A new report reveals that although homeownership in the U.S. Hispanic community increased in 2014, the growth rate slowed down in respect to previous years.
On Monday, the State of Hispanic Homeownership Report published a study showing that the rate of homeownership among Hispanics fell from 46.1 percent in 2013 to 45.4 percent in 2014. According to the study, this reduction was caused by the overall growth in the number of Hispanic households across the country. As a result, this shows that the net creation of Hispanic households increased at a faster pace than the number of homes owned actually by Latinos.

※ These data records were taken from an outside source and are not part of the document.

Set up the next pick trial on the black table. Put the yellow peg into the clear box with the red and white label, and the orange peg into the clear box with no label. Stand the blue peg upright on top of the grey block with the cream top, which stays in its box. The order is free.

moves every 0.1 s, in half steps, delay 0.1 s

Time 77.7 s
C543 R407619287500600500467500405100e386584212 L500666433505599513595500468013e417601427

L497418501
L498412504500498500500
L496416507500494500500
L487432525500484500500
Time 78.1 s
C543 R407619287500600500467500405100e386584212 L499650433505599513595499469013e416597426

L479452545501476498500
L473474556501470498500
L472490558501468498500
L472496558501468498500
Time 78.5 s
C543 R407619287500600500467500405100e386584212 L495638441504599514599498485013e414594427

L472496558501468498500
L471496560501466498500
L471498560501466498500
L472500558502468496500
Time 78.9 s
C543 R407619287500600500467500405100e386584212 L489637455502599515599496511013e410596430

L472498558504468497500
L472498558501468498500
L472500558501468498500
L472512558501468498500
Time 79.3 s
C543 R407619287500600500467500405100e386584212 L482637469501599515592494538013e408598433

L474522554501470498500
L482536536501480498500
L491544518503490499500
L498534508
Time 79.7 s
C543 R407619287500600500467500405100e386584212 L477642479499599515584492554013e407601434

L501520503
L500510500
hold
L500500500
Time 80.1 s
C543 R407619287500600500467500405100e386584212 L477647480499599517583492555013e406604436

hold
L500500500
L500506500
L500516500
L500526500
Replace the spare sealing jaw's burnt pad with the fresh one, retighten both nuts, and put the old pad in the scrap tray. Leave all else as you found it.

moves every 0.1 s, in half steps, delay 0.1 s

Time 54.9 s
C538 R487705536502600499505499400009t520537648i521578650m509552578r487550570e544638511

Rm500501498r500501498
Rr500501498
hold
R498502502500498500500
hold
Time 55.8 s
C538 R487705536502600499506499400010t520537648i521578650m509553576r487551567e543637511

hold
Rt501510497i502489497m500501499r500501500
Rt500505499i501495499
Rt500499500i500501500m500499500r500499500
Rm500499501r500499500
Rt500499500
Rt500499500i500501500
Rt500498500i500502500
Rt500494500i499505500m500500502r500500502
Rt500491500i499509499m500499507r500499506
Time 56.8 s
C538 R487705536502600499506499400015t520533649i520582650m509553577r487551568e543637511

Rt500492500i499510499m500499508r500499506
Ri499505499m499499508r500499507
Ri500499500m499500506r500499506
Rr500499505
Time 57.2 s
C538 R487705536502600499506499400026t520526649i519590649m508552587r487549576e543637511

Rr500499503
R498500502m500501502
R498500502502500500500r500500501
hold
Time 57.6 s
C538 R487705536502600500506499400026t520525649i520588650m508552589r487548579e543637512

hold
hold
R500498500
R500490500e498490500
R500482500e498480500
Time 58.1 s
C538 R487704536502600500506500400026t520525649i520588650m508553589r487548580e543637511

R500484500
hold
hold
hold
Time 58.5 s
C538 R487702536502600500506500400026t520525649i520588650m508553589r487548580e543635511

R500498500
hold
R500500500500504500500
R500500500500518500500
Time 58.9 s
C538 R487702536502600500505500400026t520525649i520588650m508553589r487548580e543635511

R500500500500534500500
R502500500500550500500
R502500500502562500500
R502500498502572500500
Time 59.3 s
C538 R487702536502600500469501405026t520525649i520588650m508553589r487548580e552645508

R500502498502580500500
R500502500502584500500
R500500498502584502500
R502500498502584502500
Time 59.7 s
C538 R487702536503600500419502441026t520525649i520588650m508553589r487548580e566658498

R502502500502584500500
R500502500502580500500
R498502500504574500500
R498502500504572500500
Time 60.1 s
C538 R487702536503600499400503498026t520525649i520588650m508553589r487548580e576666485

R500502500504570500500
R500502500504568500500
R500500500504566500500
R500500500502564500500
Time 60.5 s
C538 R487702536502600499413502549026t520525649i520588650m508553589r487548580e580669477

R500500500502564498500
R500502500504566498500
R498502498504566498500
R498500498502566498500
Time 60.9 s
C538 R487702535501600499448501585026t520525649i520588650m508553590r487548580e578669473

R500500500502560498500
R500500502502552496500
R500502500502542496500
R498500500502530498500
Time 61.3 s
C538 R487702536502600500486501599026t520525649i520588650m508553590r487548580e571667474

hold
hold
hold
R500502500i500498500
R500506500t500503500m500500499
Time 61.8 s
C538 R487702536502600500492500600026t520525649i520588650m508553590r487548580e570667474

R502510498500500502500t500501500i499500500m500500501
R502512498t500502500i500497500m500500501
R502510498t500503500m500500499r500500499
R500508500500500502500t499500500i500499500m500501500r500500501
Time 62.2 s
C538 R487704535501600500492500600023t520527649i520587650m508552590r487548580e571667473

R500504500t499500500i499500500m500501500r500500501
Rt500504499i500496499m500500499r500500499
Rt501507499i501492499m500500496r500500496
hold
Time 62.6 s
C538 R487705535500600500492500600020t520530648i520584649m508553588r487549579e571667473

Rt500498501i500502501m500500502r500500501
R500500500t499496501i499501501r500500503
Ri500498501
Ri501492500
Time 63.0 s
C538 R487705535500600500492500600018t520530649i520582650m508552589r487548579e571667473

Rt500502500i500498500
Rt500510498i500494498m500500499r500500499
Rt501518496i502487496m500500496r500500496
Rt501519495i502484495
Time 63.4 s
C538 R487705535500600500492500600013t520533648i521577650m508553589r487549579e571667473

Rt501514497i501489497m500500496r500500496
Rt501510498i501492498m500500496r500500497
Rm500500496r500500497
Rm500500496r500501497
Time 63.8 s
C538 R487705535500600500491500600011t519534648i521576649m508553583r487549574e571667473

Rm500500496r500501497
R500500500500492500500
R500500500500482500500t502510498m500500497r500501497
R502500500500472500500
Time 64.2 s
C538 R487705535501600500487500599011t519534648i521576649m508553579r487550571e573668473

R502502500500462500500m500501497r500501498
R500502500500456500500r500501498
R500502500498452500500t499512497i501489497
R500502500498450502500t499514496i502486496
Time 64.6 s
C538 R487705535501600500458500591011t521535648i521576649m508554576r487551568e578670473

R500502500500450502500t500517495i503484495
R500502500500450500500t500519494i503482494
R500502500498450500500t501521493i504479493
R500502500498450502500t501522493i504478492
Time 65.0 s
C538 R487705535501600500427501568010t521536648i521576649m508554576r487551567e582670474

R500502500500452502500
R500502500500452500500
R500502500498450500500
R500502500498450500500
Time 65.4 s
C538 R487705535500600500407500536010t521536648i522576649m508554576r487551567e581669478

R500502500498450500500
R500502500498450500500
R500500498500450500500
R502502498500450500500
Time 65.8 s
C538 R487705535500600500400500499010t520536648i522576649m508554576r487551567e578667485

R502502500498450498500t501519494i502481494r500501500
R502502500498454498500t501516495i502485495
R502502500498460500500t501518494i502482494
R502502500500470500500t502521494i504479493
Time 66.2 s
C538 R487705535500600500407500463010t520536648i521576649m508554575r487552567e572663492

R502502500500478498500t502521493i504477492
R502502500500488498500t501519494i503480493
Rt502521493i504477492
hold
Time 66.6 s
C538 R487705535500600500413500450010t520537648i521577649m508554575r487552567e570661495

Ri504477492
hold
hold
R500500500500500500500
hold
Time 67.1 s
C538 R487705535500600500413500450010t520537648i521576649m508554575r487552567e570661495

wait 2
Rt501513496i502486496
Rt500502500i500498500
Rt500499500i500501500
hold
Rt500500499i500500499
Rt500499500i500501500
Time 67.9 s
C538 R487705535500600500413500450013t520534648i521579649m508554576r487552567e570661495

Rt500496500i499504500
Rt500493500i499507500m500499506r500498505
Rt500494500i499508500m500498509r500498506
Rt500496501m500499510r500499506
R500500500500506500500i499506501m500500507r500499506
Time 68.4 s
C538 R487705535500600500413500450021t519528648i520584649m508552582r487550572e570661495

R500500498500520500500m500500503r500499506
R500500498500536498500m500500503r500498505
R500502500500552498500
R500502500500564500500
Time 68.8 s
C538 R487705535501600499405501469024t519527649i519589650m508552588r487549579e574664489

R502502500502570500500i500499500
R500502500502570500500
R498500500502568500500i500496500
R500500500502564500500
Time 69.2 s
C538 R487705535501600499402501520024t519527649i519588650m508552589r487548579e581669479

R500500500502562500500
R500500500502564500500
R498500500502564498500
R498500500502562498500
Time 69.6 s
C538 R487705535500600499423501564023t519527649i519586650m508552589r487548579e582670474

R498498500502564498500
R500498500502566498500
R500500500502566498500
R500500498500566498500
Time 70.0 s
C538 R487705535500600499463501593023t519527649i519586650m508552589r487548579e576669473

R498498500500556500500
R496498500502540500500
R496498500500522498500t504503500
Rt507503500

“Hispanics achieved modest gains in net new owner households this past year. However, the number of net homeownership gains for Hispanics has slowed over the past three years from an increase of 347,000 in 2012 to a notably smaller increase of 54,000 in 2014,” says the report, a publication of the National Association of Hispanic Real Estate Professionals, or NAHREP.
However, “from 1994 to 2005 the national homeownership rate increased by five percentage points but Hispanics gained nearly seven percentage points over that same period of time,” states the report.
From 2000 to 2014, Hispanics made up 50 percent of the “net growth of overall owner households” in the country. The Urban Institute forecast also released a research study in 2014 showing that Latinos will account for 55.5 percent of new homeowners between 2010 and 2020.
“The report also suggests that even higher Hispanic homeownership growth could be achieved under a stronger economy and policies that expand credit to lower- and middle-income Hispanics,” the report adds.
In 2014, the number of Hispanic homes in the U.S. grew by 320,000. That figure represents 40 percent of the total household growth in the nation and gives Hispanics the lead over any other group when it comes to household growth percentage. This means that Latinos will occupy seven million of the 17 million new homes that will be created between the years 2010 and 2025.